ただし、一時金を引き出すときや、解約時に手数料がかかる場合があります。
逆に、手数料が高いのは、りそな銀行です。
契約時、契約中の信託管理報酬、一時金の引き出し時に、手数料がかかります。
信託できる金額は?
1,000万円以上でないと信託できない
三井住友信託銀行
三菱UFJ信託銀行
1,000万円以下でも信託できる
みずほ信託銀行
りそな銀行
きれいに2行ずつに分かれました。
信託財産の制限は?
5年以内に信託財産が0円になる場合、信託ができない
(定期給付金を支払った場合)
三井住友信託銀行
三菱UFJ信託銀行
みずほ信託銀行
5年以内に信託財産が0円になる場合でも、信託ができる
りそな銀行
簡単に言うと、手数料が安い銀行は何かと制限があり、りそな銀行のように手数料が高い銀行は自由度が高い、ということになります。
後見制度支援信託における家庭裁判所の判断例
実際に家庭裁判所の判断を見てみると、1,000万円以下で、手数料の高い信託銀行を選択せざるを得ないような場合は、信託自体を不要とするような傾向があります。
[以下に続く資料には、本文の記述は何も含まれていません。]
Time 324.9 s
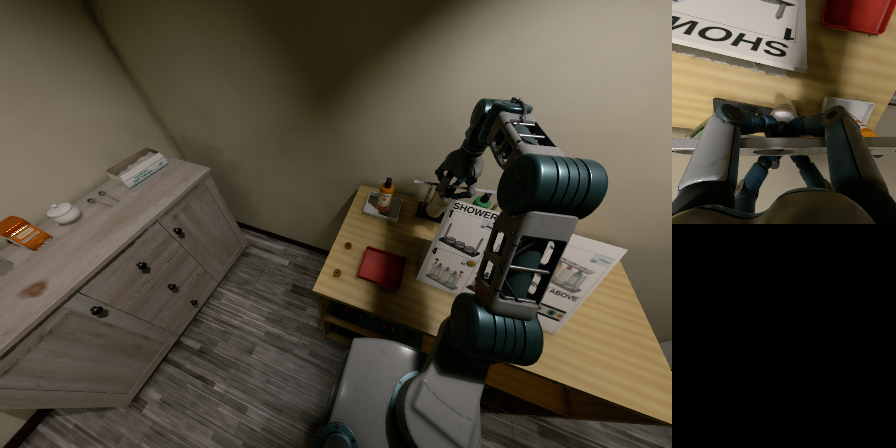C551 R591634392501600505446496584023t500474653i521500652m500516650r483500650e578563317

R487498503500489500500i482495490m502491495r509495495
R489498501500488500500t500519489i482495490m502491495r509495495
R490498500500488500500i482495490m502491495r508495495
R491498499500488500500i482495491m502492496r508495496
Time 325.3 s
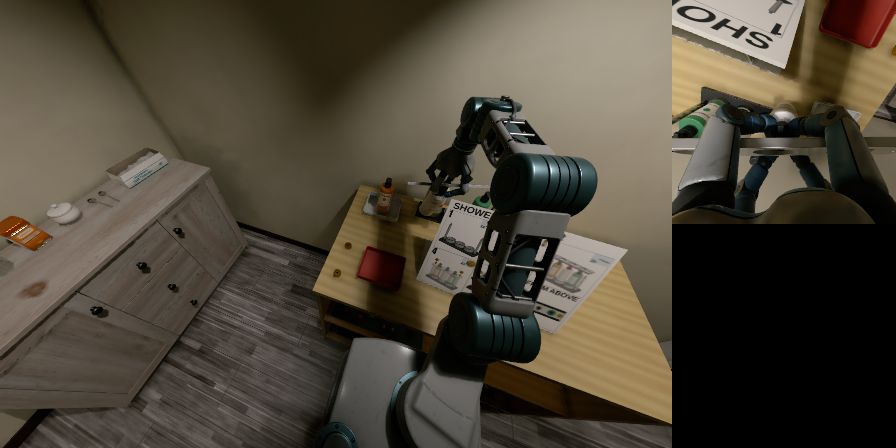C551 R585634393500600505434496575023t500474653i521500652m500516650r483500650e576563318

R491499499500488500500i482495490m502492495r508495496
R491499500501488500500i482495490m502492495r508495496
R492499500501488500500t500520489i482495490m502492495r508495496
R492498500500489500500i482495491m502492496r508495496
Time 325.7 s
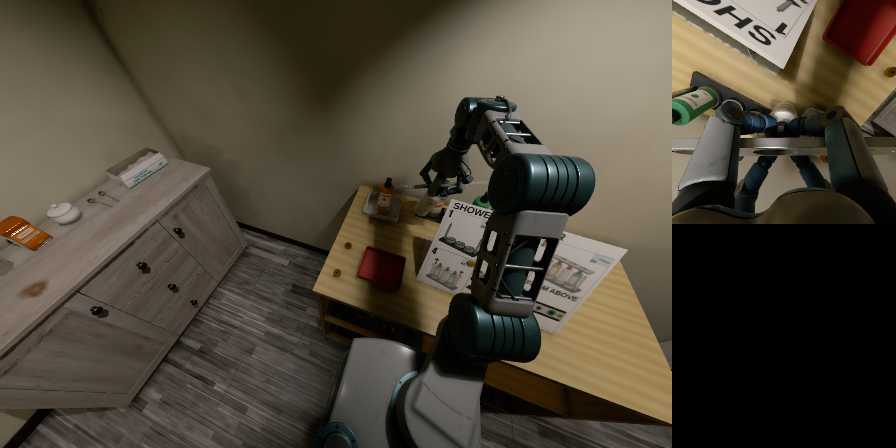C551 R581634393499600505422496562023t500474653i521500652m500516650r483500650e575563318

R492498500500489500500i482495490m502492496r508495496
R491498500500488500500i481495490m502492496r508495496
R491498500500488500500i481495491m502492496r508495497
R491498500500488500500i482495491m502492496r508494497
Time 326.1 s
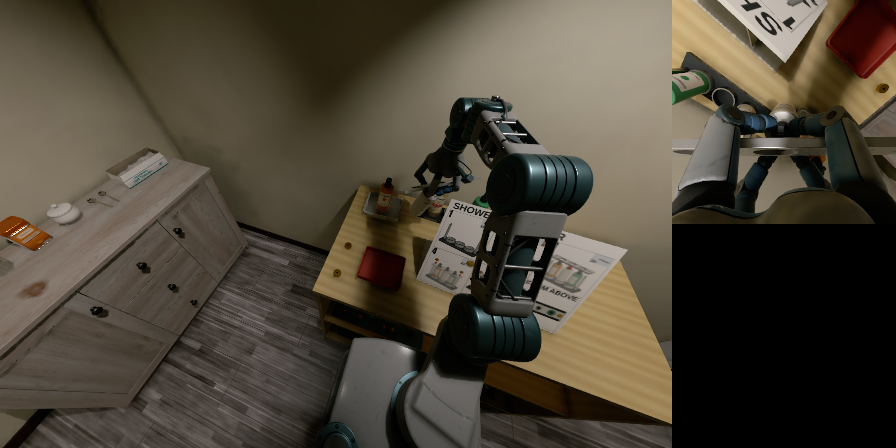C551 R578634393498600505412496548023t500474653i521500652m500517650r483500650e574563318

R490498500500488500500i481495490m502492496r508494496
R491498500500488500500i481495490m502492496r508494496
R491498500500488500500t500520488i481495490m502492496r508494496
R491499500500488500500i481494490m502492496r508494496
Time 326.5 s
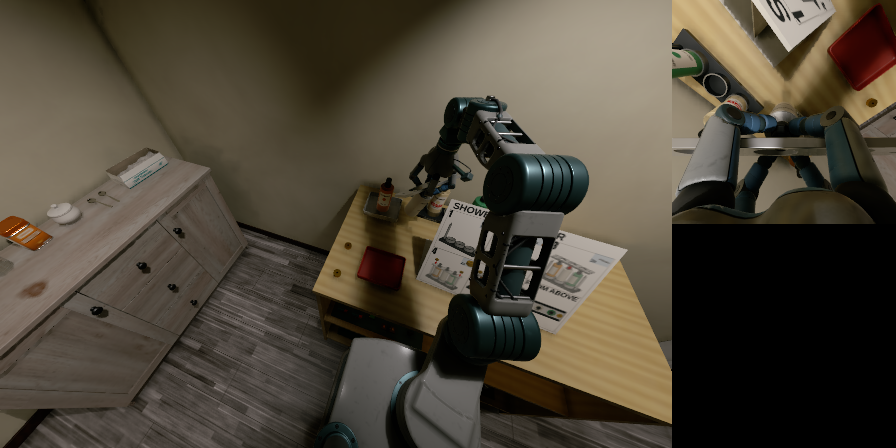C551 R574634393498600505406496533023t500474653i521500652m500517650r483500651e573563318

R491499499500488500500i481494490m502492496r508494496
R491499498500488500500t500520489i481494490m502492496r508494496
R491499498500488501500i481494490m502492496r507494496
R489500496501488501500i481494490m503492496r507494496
私も、りそな銀行しか選べない状態の人の信託を任されたことがありますが、その旨を家裁に報告したら、「信託は不要」という決定が出ました。
(財産は1,200万円を超えていましたが、月々の施設の支払いが高額なため、定期給付金を支払った場合、5年以内に財産が0円になるケースでした。)
後見支援信託における、おすすめの信託銀行は?
私の経験から言うと、三菱UFJ信託銀行が、後見制度支援信託には最も適していると考えています。
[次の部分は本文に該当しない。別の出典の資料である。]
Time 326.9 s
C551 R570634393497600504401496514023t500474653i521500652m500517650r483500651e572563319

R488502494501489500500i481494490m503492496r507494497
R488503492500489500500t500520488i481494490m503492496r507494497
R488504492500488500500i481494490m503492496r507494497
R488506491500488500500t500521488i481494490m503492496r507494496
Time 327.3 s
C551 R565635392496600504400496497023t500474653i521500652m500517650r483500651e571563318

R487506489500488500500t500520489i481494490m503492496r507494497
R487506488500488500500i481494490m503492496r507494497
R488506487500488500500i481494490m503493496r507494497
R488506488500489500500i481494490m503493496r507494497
手数料が比較的安いのも大きな理由ですが、それ以外にも、以下のようなメリットがあります。
-
全ての事務手続きが郵送で可能
信託銀行は一般的に支店の数が少なく、繁華街にしか無いのが普通です。
郊外に住まわれている方や、忙しい方などには、これは大きなメリットです。
申込の時はもちろん、引き継いだ後の各種変更手続きなども全て郵送で可能です。
- 質問に対する回答が早い
三菱UFJ信託銀行は東京に専門部署を設けて、一括対応をしています。
当然、専門部署には詳しい人材を配置していますので、質問した時の対応が早いです。
他の信託銀行が支店ごとの対応になっています。
支店に電話すると、「詳しいものから、後ほど折り返します」と言われることがほとんどで、時間がかかります。
場合によっては、回答が翌日になることもあります。
以上のことから、特別な理由が無い限り、後見制度支援信託には三菱UFJ信託銀行が、おすすめだと思います。